Décadence is not the essence of ressentiment, nor vice versa. Rather, they are particular conditions of the mimetic cycle, which itself cannot have an essence. Here another term from Mahayana Buddhism is useful — pratitya-samutpada (dependent conditioning). If nothing has an essence but things still somehow exist, then we need to understand the network of conditions that bring them into existence. Décadence, ressentiment, and the mimetic cycle are all dependently conditioning each other, and we cannot universalize/essentialize either their interactions or their individual functions. We do better to treat décadence as conditioned by the mimetic cycle while it also, in turn, is able to condition the cycle as mimesis (meaning-making). The same with ressentiment. We do better to treat mimesis and mimetics as parallel series that must be analyzed together while not collapsing the one into the other, or by making either one the master over the other. The best that we can or should say is that ressentiment and décadence (as well as affirmation and Yes-saying) are particular expressions of how the mimetic cycle is dependently conditioned by all of the factors that feed into the cycle, which means that the cycle is not a hermetically sealed entity with an essence. It is itself dependently conditioned while it conditions other things.
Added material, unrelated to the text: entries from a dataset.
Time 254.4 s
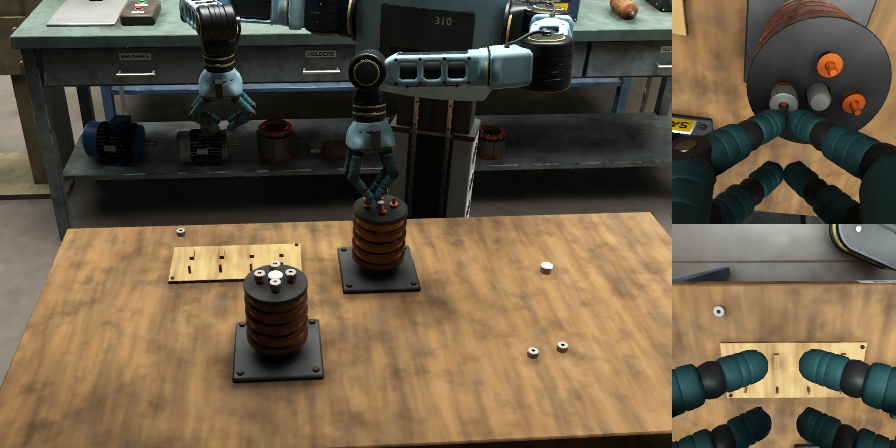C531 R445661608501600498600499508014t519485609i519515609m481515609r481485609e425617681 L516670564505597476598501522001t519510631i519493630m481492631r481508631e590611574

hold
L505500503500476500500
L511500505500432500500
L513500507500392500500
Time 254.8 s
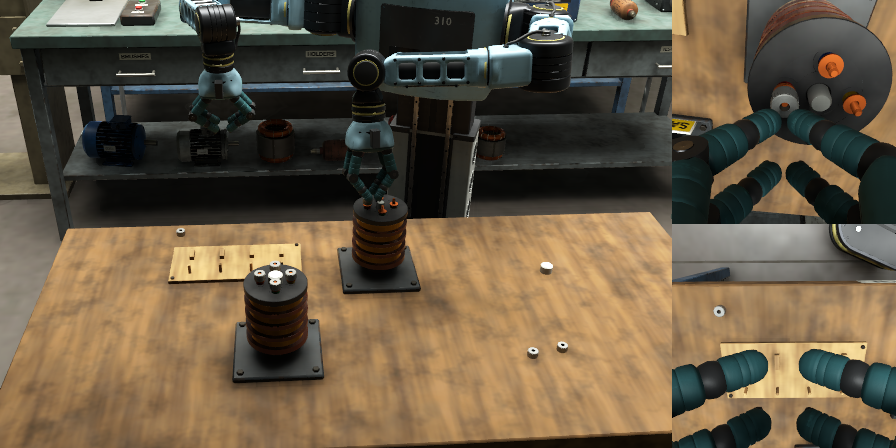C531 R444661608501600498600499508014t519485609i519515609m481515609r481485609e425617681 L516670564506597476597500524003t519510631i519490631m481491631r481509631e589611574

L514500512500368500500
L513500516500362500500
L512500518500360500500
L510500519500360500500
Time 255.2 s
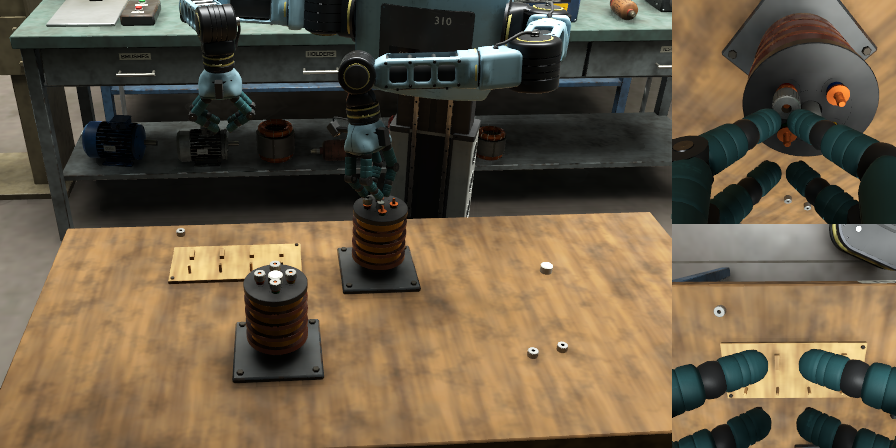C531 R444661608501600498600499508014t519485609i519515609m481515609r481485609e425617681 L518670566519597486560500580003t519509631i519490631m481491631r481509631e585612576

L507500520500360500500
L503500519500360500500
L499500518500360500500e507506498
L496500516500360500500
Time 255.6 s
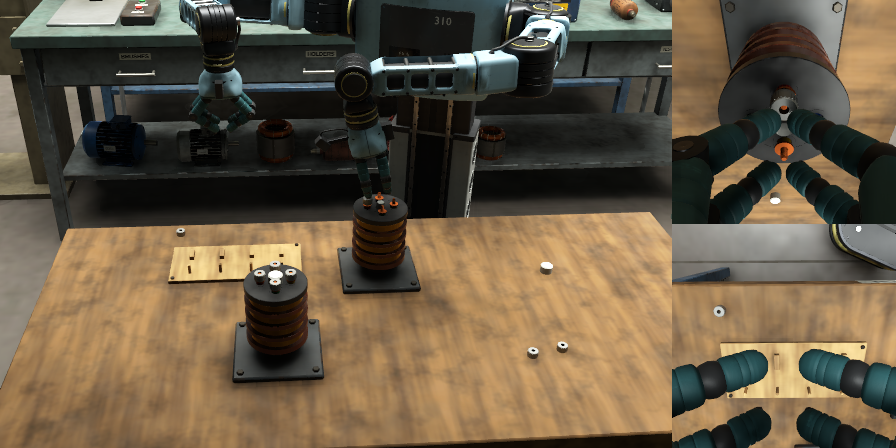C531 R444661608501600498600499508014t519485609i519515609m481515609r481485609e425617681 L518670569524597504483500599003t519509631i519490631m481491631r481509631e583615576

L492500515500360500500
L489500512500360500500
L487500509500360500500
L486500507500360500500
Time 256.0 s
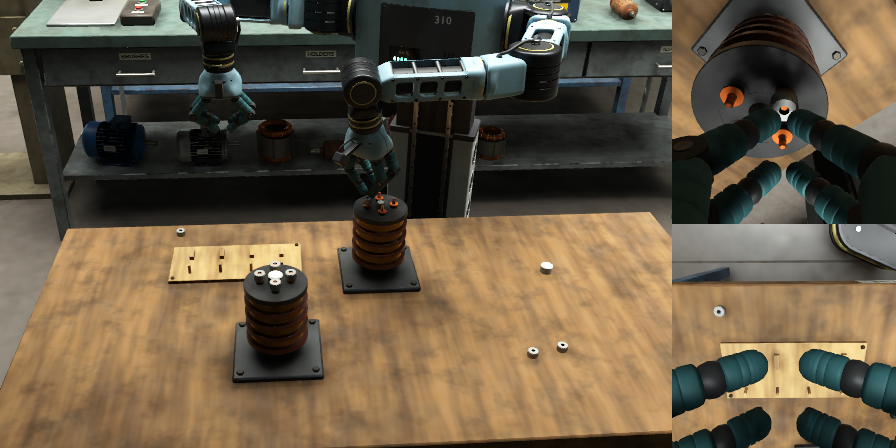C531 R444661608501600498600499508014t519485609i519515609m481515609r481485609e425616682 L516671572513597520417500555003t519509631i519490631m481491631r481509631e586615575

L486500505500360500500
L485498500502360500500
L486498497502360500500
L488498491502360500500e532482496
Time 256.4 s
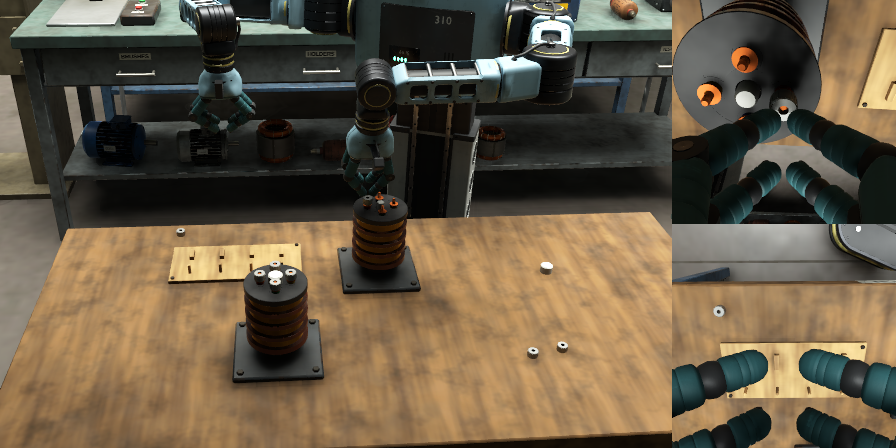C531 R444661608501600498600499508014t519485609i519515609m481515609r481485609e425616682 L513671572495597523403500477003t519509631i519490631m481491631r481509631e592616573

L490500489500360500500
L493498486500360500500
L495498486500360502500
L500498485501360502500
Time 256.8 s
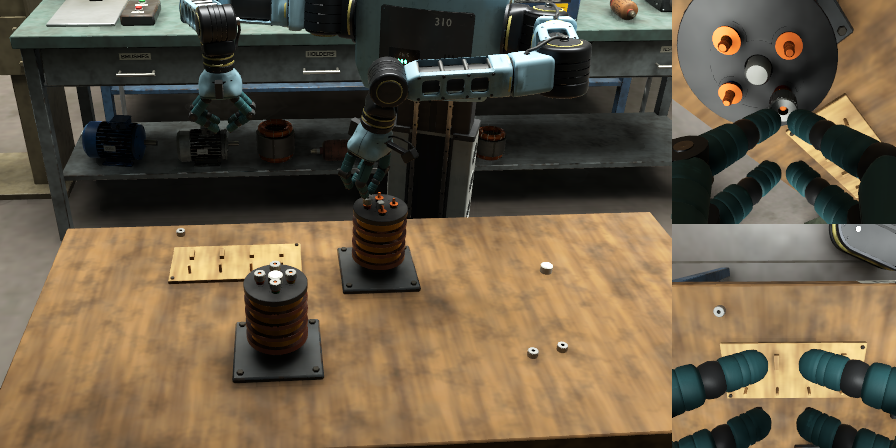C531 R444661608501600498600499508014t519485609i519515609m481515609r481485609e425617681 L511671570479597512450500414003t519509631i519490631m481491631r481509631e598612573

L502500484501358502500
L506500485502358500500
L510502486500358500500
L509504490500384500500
Contrasting Buddhism with Christianity makes the former, for Nietzsche, a powerful combination of décadence and affirmation (as opposed to décadence versus affirmation). The opening paragraph of AC 20 seems to spell this out, but it took a very close reading for me to understand how “excessive sensitivity” and “depression” resulted from “hygienic measures” (practices) that made suffering impersonal. Other “countermeasures” needed to be created to keep the de-personalization of suffering from becoming décadence as an end in itself: “All these would be ways of strengthening that excessive sensitivity,” not an ascetic denial of it. We must deal with human violence and suffering but not give into the decadent trajectory of the resulting ressentiment. This makes ressentiment a necessary condition of a Buddhist/Jesus morality, but not the end to be sought. But then he continued his screed and buried the positive thread of those few aphorisms.
That said, it is powerful to be able to use the mimetic cycle to understand certain dynamics. One can easily see it everywhere, but I also want to be careful and hold onto a Mahayana emptiness (sunyãtã) within the cycle. This is where I take some inspiration from William James and Henri Bergson – I want to separate out the mechanics of the cycle (quantitative, measurable, spatial) from the way in which we invest the cycle with affective meaning (qualitative duration). There is an emptiness (Bergson’s difference in kind) between those parallel but interacting series that we should respect in any given explanation. As the Mulamadhyamakakarika reminds us, we always need to come back to what we are trying to explain. We are never standing above and outside of it exercising judgment fueled by ressentiment.